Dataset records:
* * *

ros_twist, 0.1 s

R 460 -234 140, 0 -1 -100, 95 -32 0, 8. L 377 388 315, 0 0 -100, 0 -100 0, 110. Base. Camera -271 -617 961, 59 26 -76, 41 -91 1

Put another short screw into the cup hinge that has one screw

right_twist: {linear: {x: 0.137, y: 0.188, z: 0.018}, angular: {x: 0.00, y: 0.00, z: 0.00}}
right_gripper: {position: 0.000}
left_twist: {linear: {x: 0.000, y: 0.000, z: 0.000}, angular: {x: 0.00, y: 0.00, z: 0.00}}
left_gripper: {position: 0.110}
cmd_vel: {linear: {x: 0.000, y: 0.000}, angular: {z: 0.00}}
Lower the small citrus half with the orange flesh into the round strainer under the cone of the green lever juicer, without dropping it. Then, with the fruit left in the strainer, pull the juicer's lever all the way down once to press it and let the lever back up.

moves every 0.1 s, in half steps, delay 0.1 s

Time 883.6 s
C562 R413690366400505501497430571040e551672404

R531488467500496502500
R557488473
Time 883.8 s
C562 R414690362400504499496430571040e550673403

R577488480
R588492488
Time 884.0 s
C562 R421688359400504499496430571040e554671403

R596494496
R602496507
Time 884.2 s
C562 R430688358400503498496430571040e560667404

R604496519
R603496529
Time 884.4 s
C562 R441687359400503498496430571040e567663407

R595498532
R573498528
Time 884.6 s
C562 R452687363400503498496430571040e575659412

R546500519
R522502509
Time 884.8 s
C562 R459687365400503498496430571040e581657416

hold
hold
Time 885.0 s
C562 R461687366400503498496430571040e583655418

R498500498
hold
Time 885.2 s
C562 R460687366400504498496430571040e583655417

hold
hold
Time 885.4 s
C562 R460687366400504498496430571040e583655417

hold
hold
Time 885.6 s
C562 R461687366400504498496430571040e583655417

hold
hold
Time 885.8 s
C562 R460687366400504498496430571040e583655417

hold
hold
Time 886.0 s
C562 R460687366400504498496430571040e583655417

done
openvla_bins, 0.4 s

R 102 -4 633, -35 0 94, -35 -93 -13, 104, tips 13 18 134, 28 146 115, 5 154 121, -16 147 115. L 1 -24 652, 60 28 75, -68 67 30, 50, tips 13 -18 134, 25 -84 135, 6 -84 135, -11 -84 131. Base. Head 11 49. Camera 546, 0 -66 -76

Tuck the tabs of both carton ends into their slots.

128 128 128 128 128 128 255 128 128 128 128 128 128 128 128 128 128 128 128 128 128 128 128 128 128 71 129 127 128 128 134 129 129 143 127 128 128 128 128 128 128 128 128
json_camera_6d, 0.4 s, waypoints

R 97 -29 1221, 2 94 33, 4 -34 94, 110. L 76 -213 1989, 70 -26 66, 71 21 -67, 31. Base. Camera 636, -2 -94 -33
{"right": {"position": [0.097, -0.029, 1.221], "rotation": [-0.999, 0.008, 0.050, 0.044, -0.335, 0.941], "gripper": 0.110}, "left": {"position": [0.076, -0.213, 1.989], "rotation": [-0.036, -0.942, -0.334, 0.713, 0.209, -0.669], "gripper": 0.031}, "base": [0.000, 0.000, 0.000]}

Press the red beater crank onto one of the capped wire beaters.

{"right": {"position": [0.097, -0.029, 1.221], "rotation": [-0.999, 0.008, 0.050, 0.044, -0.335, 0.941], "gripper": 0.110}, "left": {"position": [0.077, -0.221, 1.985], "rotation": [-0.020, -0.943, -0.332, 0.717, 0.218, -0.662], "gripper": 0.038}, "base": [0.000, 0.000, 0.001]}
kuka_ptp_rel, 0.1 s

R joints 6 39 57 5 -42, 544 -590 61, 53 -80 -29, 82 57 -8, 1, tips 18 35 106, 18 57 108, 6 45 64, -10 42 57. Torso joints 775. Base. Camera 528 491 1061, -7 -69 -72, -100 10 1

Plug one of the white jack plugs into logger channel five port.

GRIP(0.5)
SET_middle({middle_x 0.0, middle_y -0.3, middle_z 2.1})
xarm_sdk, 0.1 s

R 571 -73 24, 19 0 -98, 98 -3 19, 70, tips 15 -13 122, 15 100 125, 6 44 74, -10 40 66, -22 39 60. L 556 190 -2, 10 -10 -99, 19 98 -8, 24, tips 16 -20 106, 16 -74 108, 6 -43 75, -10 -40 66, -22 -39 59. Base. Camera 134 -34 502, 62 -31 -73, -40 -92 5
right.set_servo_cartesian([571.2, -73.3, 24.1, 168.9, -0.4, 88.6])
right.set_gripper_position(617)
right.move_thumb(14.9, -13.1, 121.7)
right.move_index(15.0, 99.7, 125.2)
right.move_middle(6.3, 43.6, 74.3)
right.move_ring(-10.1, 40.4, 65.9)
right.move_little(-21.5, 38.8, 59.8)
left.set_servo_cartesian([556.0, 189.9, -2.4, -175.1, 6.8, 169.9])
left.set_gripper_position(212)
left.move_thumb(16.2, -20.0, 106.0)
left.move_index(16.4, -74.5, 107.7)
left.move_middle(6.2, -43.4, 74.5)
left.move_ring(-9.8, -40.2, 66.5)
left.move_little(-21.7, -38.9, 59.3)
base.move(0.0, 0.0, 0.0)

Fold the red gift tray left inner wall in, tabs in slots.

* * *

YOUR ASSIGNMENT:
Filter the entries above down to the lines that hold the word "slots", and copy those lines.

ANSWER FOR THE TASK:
Tuck the tabs of both carton ends into their slots.
Fold the red gift tray left inner wall in, tabs in slots.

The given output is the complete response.